Ya se advierten, por último, algunas conclusiones. Siguiendo a Nietzsche se puede decir, primero, que tanto el "racionalismo" como la religión sobre los que se fundó la civilización occidental, ambos triunfantes sobre movimientos opuestos de la cultura, postulan un mundo verdadero —la razón, el “más allá”— desde donde se sanciona a su vez lo que puede y lo que no puede ser verdad en este mundo platónicamente imperfecto; y segundo, que el sacerdote y el filósofo —o el científico, cancerbero contemporáneo del saber— comparten la similar característica de valerse ambos del mismo látigo para sojuzgar la vida, imponiéndole una ley que castiga sobre la mentira de un fundamento inexistente.


Notas

[i] Aparentemente al contrario de un hipotético hombre nietzscheano que, careciendo de la facultad del olvido, no puede evitar ver en todo un incesante devenir: “un hombre semejante no creería en su propia existencia, no creería en sí, vería todo disolverse en una multitud de puntos móviles, perdería pie en ese fluir del devenir; como el consecuente discípulo de Heráclito, apenas se atreverá a levantar el dedo”, Friedrich Nietzsche, De la utilidad y de los inconvenientes de los estudios históricos para la vida, en http://www.elabedul.net/Documentos/De_la_utilidad.doc, p. 4, consultado el 3 de julio de 2008 (para los detractores de la red recomiendo la excelente versión incluida en la antología de A. Vital (ed.), Ensayistas alemanes [siglos XVIII-XIX], Conaculta, México, 1995).
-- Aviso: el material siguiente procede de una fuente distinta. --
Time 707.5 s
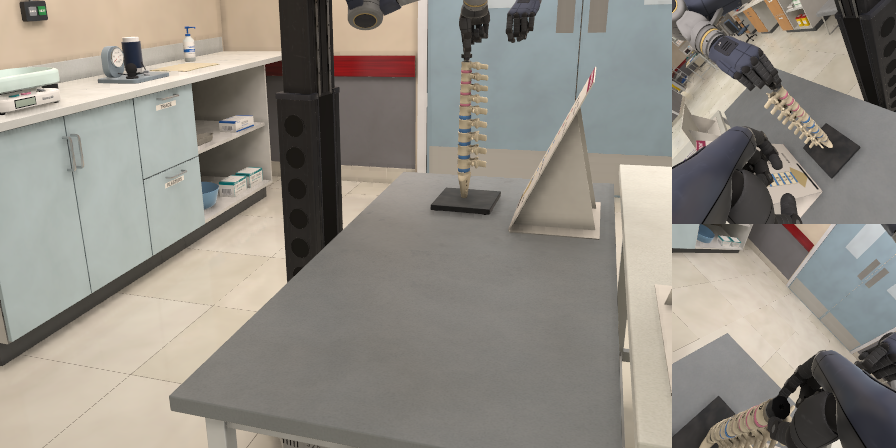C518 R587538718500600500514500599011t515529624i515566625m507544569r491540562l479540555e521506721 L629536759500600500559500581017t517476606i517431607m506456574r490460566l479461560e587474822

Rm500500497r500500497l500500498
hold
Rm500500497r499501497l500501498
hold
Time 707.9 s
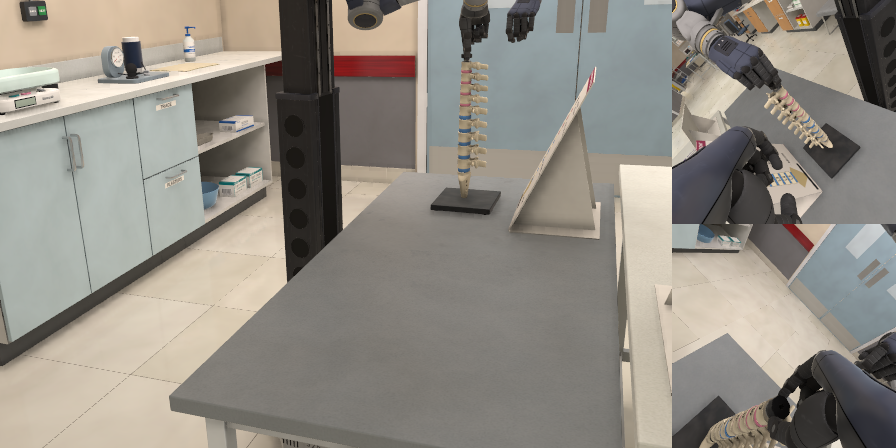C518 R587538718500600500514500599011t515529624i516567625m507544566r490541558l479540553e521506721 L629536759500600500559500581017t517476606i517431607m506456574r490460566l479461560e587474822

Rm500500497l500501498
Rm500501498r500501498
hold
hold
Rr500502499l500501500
[ii] Parménides, Zenón, Meliso, Heráclito, Fragmentos, Orbis, Barcelona, 1983, p. 54, traducciones de José Antonio Miguez y Luis Farré.

[iii] Ibidem, pp. 122 y ss.

[iv] José Ortega y Gasset, El tema de nuestro tiempo, Tecnos, Madrid, 2002, p. 95.

[v] Friedrich Nietzsche, La voluntad de poderío, Edaf (Biblioteca Edaf 129), Madrid, 1998, p. 107.